# is this a time homogeneous markov chain

Let $$S=\{1,2\}$$, $$\omega_1, \dots, \omega_n, \dots$$ are i.i.d discrete random variable taking values in $$S$$, consider $$f_1, f_2 :\mathbb R_{+}\to \mathbb R_{+}$$ as

$$f_1(x)=\begin{cases} \frac{3x}{2} & x\leq 1 \\ \frac{1}{2}+\sqrt{x} & x>1 \\ \end{cases}$$

$$f_2(x)=\begin{cases} \frac{x}{4}+\frac{3}{4} & x\leq 1 \\ \sqrt{x} & x>1 \\ \end{cases}$$

$$p_k(1)=\frac{1}{2}+\frac{1}{2^k}, p_k(2)=\frac{1}{2}-\frac{1}{2^k}$$

I start from some $$X(0)=x(0)>0$$ and choose $$\omega_1$$ according to probability distribution $$p_1$$ defined above and hence immediately get $$f_{\omega_1}$$.

Define $$X(1)=f_{\omega_1}(X(0))$$, repeat this 9 times and when chose $$\omega_{10}$$ according to probability distribution $$p_2$$ and define $$X(10) =f_{\omega_{10}}(X(9))$$ and repeat this iteration in this way and change the probability distribution again at $$20^{th}, 30^{th}, \dots, 10k^{th}$$ step $$k=1,2,\dots$$ according to probability dist $$p_k$$, continue this process.

And note that, from step 0 to step 9, we have $$\mathbb P( \omega_i= j)= p_1(j), 1\le i\le 9, 1\le j\le 2$$, similarly from step 10 to step 19, $$\mathbb P( \omega_i= j)= p_2(j), 10\le i\le 19, 1\le j\le 2$$, and so on.

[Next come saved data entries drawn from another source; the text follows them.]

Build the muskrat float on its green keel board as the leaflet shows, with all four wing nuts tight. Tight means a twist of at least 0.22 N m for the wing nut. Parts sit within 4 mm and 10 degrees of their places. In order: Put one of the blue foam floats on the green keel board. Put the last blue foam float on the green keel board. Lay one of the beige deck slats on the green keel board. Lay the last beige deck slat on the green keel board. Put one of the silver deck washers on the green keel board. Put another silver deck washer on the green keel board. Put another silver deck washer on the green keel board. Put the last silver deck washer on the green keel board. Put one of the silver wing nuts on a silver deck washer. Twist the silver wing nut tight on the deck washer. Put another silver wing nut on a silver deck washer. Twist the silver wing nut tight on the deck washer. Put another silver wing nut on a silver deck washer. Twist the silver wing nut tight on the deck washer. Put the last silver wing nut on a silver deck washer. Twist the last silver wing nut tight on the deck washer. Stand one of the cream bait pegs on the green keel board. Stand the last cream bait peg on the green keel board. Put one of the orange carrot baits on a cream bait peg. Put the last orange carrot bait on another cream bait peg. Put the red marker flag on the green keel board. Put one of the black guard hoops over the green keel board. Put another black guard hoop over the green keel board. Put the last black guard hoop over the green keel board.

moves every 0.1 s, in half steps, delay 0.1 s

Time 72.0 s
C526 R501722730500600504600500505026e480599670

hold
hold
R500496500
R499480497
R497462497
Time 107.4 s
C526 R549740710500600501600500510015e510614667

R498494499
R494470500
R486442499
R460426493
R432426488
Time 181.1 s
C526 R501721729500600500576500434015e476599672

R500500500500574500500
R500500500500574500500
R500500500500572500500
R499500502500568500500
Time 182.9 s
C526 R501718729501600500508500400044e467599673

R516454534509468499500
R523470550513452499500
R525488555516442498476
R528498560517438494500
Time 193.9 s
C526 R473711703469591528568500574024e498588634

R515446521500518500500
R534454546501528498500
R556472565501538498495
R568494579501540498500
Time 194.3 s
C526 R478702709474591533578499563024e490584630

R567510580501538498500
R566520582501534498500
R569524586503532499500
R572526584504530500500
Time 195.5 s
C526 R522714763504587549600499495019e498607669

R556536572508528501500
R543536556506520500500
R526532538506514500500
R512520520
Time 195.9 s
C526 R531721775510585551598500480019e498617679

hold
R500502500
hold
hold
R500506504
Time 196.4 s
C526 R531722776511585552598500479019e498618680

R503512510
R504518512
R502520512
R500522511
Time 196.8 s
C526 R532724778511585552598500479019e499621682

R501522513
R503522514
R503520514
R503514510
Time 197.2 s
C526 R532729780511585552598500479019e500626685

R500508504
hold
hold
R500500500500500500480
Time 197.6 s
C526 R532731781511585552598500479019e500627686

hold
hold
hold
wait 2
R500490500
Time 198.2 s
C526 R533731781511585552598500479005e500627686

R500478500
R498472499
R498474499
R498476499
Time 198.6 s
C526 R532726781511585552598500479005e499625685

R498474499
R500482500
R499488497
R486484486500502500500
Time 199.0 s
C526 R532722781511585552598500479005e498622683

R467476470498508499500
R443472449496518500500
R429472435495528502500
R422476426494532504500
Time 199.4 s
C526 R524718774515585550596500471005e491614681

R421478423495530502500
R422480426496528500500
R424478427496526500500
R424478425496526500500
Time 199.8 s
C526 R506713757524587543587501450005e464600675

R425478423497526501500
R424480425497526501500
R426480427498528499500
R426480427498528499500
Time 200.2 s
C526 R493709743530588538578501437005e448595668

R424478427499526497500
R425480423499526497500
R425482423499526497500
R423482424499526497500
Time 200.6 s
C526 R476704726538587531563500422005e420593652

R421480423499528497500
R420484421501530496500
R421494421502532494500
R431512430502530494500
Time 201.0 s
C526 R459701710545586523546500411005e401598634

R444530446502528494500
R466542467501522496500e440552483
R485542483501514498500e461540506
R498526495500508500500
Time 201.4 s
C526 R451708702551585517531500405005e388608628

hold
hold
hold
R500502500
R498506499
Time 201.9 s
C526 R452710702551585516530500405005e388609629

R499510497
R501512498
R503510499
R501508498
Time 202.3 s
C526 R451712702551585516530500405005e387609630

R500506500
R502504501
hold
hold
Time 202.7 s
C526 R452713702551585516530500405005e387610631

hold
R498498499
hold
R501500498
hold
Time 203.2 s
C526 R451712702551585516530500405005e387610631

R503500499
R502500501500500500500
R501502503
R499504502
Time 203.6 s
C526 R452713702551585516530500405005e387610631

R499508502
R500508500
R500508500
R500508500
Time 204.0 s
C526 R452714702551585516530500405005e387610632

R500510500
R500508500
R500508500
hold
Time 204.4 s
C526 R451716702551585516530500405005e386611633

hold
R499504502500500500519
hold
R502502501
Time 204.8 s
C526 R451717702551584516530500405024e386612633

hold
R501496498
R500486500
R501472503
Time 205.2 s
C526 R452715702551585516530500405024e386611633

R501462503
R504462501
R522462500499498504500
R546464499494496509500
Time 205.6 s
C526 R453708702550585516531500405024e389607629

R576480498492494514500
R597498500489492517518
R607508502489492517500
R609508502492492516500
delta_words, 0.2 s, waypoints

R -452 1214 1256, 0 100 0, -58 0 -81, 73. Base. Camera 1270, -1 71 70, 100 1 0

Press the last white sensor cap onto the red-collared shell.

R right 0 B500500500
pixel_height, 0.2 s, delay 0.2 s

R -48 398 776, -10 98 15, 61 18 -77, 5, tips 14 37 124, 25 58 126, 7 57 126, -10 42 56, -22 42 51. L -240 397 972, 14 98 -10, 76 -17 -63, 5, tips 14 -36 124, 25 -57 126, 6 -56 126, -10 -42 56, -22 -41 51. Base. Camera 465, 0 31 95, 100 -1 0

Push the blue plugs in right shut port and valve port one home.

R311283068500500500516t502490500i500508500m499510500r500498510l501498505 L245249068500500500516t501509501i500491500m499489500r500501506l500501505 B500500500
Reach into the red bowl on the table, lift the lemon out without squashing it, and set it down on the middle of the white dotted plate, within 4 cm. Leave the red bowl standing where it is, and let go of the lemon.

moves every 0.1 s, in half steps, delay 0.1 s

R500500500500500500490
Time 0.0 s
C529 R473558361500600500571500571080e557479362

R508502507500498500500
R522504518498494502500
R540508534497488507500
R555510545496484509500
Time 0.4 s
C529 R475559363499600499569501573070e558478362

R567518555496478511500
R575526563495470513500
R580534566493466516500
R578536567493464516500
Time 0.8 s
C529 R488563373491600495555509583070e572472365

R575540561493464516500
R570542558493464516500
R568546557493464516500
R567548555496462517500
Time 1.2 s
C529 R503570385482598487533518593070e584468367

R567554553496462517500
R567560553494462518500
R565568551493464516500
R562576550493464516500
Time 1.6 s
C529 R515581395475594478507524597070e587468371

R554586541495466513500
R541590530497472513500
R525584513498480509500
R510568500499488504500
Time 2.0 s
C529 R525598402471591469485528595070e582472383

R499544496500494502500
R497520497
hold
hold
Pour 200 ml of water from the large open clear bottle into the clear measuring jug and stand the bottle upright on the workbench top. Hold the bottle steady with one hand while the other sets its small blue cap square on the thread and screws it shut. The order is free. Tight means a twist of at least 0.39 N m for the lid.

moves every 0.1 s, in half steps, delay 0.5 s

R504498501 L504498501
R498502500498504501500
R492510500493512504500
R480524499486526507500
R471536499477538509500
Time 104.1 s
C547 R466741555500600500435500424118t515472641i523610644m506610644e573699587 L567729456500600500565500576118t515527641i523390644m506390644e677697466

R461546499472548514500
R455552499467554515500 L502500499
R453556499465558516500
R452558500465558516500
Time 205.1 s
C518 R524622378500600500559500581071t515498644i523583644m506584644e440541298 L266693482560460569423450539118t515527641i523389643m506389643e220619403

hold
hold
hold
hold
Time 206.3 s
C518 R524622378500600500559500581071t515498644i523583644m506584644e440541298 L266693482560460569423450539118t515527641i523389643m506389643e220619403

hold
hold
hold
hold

(1) Could any-one tell me whether this is a Markov chain( time-inhomogeneous)? I understand that until the 49th iteration it is a Markov chain but I am confused as at the $$50^{th}$$ iteration probability distribution changes, does this means this forms an inhomogeneous Markov chain over-all?

(2) Any idea of how to conclude if there exists a stationary probability distribution $$\pi$$ such that $$\mathbb P(X(n)\in \mathcal A)\rightarrow \pi(\mathcal A)$$ as $$n\to \infty$$ for any Borel subset $$\mathcal A$$. Thanks.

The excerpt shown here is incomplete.